While parsing CSV files may seem straightforward at first glance, it can quickly become complex depending on the source of your CSV data (whether it's user-generated, standardized from an API, etc.):
- Dealing with headers
- Varying numbers of headers and data columns
- Different delimiters (e.g., Germans using
;
instead of ,
)
- Number formatting differences (e.g., Germans using
,
as decimal separators)
- Quoted data that may contain delimiters
- Whitespace handling
- Different line endings
- ...
That is why there are numerous CSV parsers available on npm (https://www.npmjs.com/search?q=csv).

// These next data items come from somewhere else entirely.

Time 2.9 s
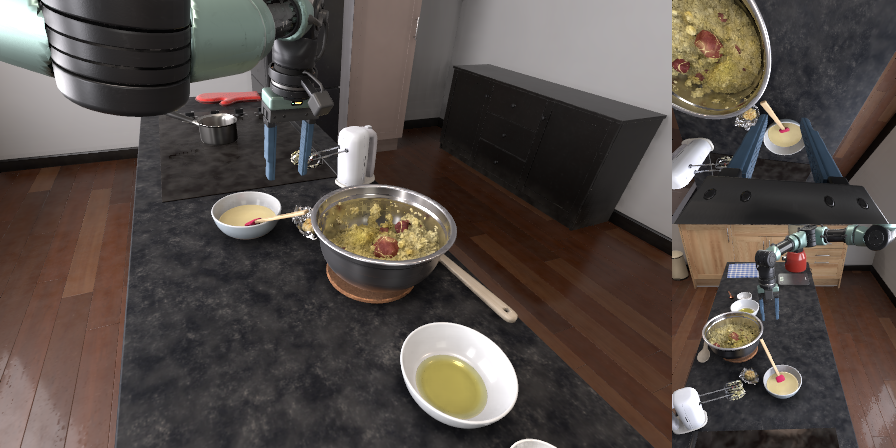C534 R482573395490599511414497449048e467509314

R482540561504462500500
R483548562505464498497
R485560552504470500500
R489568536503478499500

Some focus on speed like https://www.npmjs.com/package/fast-csv, while others prioritize convenience such as https://www.npmjs.com/package/papaparse.
Most of these parsers return row by row to accommodate processing streams that pass data line by line rather than column by column.
Here is a code snippet to organize your data column-wise:
const input = `header_1,header_2
value 1,value 2
value 3,value 4`
// Separate rows based on known line ending \n
const rows = input.split('\n');
// Extract the header row
const header = rows.shift();
// Determine number of columns by splitting the header using , delimiter
const numberOfColumns = header.split(',').length
// Initialize 2D-array with fixed size
const columnData = [...Array(numberOfColumns)].map(item => new Array());
for(var i=0; i<rows.length; i++) {
var row = rows[i];
var rowData = row.split(',');
// Assuming equal number of columns in header and data rows
for(var j=0; j<numberOfColumns; j++) {
columnData[j].push(rowData[j]);
}
}
console.log("columnData = " + JSON.stringify(columnData, null, 4));
Output will be:
columnData = [
[
"value 1",
"value 3"
],
[
"value 2",
"value 4"
]
]
Note: This example does not cover tasks such as removing whitespace or converting numerical values.
For easier handling, you can utilize papaparse
to parse data row by row and then apply a nested for
loop to arrange the data into columns:
const Papa = require('papaparse');
// Example data with ; delimiter and empty lines
const input = `header_1;header_2
1;"2"
3;4`;
// Papaparse options configuration
const parseOptions = {
quoteChar: '"',
delimiter: ';',
skipEmptyLines: true,
dynamicTyping: true,
}
const parseResult = Papa.parse(input, parseOptions);
const parsedData = parseResult.data;
// Extract the header row
const header = parsedData.shift();
const numberOfColumns = header.length;
// Initialize 2D array with fixed size
const columnData = [...Array(numberOfColumns)].map(item => new Array());
for(var i=0; i<parsedData.length; i++) {
var rowData = parsedData[i];
for(var j=0; j<numberOfColumns; j++) {
columnData[j].push(rowData[j]);
}
}
console.log("columnData = " + JSON.stringify(columnData, null, 4));
Output will be:
columnData = [
[
1,
3
],
[
2,
4
]
]